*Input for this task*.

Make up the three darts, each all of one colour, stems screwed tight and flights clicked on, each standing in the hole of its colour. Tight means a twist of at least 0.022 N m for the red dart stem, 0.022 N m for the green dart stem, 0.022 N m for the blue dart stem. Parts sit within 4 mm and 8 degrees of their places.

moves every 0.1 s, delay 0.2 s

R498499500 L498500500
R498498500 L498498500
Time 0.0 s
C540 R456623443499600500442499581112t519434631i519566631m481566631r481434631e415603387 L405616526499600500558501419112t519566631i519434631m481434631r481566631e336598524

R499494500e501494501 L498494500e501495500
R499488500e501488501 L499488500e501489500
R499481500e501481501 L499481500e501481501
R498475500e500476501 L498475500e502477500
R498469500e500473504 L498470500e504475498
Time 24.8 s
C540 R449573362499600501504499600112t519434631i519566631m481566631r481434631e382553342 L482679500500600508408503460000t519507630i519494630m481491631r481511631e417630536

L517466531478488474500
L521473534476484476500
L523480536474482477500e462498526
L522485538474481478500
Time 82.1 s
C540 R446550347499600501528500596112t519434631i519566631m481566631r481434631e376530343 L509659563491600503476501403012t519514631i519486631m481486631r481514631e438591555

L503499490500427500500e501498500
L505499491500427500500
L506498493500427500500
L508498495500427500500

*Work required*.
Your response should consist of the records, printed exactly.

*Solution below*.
Make up the three darts, each all of one colour, stems screwed tight and flights clicked on, each standing in the hole of its colour. Tight means a twist of at least 0.022 N m for the red dart stem, 0.022 N m for the green dart stem, 0.022 N m for the blue dart stem. Parts sit within 4 mm and 8 degrees of their places.

moves every 0.1 s, delay 0.2 s

R498499500 L498500500
R498498500 L498498500
Time 0.0 s
C540 R456623443499600500442499581112t519434631i519566631m481566631r481434631e415603387 L405616526499600500558501419112t519566631i519434631m481434631r481566631e336598524

R499494500e501494501 L498494500e501495500
R499488500e501488501 L499488500e501489500
R499481500e501481501 L499481500e501481501
R498475500e500476501 L498475500e502477500
R498469500e500473504 L498470500e504475498
Time 24.8 s
C540 R449573362499600501504499600112t519434631i519566631m481566631r481434631e382553342 L482679500500600508408503460000t519507630i519494630m481491631r481511631e417630536

L517466531478488474500
L521473534476484476500
L523480536474482477500e462498526
L522485538474481478500
Time 82.1 s
C540 R446550347499600501528500596112t519434631i519566631m481566631r481434631e376530343 L509659563491600503476501403012t519514631i519486631m481486631r481514631e438591555

L503499490500427500500e501498500
L505499491500427500500
L506498493500427500500
L508498495500427500500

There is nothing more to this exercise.